Суждено ему однако было и еще сладостней (с не меньшей печалью) запеть в написанных год спустя пушкинских стихах, начинающихся, на этот раз, с того же ритмического «хода» («И песни Грузии», «Ты песен Грузии») чтб в тех двух стихотворениях образовывал зачин не первой, а второй строки; и та же «Грузия» тут опять, в том же родительном падеже… Мы вернулись к нашей многострадальной, жеванной и пережеванной строчке (думаю, что «хблмы Грузии» в «Демоне» — реминисценция этой строчки) — и к одной из вершин русской лирики. Не ограничусь теперь первой строкой, приведу четыре первых:
На хблмах Грузии лежит ночная мгла;
Шумит Арагва предо мною.
Мне грустно и легко; печаль моя светла;
Печаль моя полна тобою…
Второму двустишию, как известно, предшествовали сперва совсем другие, хоть и с теми же рифмами два стиха:
Все тихо — на Кавказ идет ночная мгла.
Мерцают звезды надо мною.
При их замене, внепоэтическим заданием Пушкина было убрать упоминание (горного) Кавказа (ради чего, выяснено с очень большой вероятностью; я этого не касаюсь). Заменив его Грузией (и вечер ночью, а звезды Арагвой, но эти замены вторичны) он и поэзии не только должное ей отдал, но и обласкал ее по–новому, тем более, что «мне грустно» вошло таким образом с этой «Грузией» в достаточно отдаленный (без гру–гру) контакт, но и в достаточно близкий, чтобы у этой «Грузии» обрело через строчку поддержку, получившую затем отзвук во втором четверостишии (вполголоса сперва: «унынья»; потом сильней: «м^чит», «любит»). Того стихотворения, которое Пушкин хотел написать, он не написал; но Грузия ему помогла, — не страна, а ее имя. Восьмистишие «На холмах Грузии», хоть и озаглавив его «Отрывок», он все таки счел возможным и нужным напечатать — в том же альманахе «Северные цветы» (на 1831 год), где напечатал, за два года до того, «Не пой, красавица, при мне», — а затем и еще раз: в третьей части «Стихотворений Александра Пушкина» 1832 года.
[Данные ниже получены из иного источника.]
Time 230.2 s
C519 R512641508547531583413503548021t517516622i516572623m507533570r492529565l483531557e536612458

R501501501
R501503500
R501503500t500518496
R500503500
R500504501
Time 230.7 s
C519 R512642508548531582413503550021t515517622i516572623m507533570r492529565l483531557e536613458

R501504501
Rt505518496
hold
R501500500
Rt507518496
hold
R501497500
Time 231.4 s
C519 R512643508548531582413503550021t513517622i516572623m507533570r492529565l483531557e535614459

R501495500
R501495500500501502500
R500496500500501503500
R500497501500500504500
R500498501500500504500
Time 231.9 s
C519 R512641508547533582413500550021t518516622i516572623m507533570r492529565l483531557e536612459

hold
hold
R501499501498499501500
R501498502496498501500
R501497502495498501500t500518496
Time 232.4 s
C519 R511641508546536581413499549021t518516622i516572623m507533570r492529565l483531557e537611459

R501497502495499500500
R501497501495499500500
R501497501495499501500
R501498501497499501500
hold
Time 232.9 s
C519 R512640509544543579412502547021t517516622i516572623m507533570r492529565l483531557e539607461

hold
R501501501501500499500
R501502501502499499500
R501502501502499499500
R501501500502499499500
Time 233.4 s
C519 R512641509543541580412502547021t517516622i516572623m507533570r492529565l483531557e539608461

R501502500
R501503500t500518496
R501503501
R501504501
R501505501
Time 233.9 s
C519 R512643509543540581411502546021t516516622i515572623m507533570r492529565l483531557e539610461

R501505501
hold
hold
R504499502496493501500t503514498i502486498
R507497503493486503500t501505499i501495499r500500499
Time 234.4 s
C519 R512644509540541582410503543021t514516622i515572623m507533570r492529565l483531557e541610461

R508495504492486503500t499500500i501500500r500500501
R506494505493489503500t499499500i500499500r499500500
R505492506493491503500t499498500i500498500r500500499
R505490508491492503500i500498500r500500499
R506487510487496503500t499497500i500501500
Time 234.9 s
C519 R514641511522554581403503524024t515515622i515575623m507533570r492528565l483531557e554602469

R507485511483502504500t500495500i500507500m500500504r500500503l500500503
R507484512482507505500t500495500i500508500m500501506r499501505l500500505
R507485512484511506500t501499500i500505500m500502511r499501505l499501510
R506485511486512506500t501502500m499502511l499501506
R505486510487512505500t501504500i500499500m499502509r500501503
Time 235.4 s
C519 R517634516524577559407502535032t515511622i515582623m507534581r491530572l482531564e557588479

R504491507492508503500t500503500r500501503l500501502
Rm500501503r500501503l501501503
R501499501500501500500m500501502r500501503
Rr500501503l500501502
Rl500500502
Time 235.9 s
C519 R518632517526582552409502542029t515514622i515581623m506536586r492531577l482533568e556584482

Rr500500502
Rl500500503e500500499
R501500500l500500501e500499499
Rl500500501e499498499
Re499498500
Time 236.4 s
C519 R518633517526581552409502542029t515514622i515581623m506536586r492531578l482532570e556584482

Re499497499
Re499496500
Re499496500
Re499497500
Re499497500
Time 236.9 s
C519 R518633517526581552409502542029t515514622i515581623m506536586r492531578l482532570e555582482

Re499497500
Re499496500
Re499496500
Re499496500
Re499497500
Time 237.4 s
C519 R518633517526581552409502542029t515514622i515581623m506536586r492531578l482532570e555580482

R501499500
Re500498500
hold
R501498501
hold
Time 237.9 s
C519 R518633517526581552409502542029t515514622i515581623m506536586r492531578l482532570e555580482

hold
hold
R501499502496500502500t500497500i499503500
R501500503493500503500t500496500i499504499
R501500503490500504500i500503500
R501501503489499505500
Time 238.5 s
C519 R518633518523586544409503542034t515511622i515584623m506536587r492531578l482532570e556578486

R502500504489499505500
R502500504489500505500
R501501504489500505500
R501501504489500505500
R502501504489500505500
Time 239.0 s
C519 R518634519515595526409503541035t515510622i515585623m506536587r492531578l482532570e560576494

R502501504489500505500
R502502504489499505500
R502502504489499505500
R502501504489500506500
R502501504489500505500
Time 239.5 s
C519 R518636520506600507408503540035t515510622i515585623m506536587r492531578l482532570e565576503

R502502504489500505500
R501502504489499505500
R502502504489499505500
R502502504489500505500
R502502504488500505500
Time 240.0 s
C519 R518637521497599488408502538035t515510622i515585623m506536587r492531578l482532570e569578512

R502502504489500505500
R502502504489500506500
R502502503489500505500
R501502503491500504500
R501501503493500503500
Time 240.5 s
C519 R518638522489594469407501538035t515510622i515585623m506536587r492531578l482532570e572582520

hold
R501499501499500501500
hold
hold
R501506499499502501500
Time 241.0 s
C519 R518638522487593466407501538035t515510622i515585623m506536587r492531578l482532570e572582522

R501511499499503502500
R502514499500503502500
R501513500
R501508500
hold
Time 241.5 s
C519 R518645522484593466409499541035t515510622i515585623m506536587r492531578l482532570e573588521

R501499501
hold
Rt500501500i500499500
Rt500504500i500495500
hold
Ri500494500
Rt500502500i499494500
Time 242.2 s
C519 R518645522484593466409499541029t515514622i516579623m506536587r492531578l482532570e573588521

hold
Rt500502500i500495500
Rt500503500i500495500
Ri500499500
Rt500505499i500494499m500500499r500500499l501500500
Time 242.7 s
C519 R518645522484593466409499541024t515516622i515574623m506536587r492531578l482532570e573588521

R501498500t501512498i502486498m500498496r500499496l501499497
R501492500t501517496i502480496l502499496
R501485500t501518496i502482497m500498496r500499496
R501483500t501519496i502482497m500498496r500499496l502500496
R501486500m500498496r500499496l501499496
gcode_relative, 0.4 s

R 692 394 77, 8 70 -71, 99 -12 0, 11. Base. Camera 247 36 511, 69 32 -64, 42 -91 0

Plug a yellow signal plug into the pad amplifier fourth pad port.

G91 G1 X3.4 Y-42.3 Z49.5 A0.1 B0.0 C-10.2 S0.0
Не сомневался, значит, в нем, цену ему знал. Но почему же и впрямь первая уже его строка, об остальных позабыв, упоительнее звучит, чем все четыре процитированные мною четырехстопные ямбические строчки с той же пиррихической (или дактилической) «Грузией»? Просто потому, что эта строчка — шестистопная? — Да, потому; но не просто потому.